Pilatus Aircraft flew its PC-24 light business jet for the first time on May 11, from Stans in Switzerland. The landing gear remained down during this first flight. Three prototypes will take part in a 2,300-hr. flight test program. Powered by twin Williams International FJ44 turbofans, the PC-24 is scheduled for certification and first deliveries in 2017.
Bombardier is cutting 1,750 jobs on Montreal, Toronto and Belfast by the first quarter of 2016 as it slows production of the Global 5000 and 6000 large business jets, citing soft markets in Russia, China and Latin America. Global production had been ramped up to 80 a year in 2014 and 2015, from around 50 a year up to 2012, to fulfil large orders.
Embraer is moving all production of the Phenom 100 and 300 light business jets to its U.S. assembly line in Melbourne, Florida. The move will make room for assembly of the E-Jet E2 regional-jet family at the main plant in Sao Jose do Campos, Brazil. Phenom wings and fuselages will continue to be manufactured in Botucatu, Brazil.
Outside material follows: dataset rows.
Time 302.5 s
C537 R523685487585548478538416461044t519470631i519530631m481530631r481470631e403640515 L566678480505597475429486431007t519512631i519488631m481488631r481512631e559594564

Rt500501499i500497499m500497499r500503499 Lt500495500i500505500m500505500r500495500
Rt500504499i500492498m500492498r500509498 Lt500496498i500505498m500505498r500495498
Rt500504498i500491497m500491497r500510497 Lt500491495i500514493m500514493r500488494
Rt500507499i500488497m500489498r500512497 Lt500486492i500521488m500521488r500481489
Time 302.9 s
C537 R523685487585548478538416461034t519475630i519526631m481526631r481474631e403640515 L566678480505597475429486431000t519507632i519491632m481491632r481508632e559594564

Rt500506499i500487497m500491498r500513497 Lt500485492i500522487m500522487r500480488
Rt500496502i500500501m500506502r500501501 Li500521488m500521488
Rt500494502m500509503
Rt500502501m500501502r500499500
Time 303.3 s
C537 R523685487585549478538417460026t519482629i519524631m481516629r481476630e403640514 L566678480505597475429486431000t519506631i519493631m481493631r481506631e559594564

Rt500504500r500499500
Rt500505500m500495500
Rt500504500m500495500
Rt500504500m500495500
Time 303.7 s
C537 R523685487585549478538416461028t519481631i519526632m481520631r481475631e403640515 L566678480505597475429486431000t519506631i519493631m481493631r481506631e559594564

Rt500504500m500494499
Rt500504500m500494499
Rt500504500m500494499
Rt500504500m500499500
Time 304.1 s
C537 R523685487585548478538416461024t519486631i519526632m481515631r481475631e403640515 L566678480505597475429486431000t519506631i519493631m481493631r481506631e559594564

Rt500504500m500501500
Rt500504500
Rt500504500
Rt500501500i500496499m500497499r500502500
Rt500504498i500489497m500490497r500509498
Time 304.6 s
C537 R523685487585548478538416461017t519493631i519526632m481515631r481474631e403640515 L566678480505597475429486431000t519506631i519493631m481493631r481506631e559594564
The AeroMobil 3.0 prototype roadable aircraft crashed in on May 8 after the pilot encountered problems on a test flight and activated the ballistic recovery parachute at 900 ft. The pilot, the vehicle’s designer Stefan Klein, was unharmed, but the aircraft was damaged. Slovakia’s AeroMobil still plans to certify the flying car as a light sport aircraft.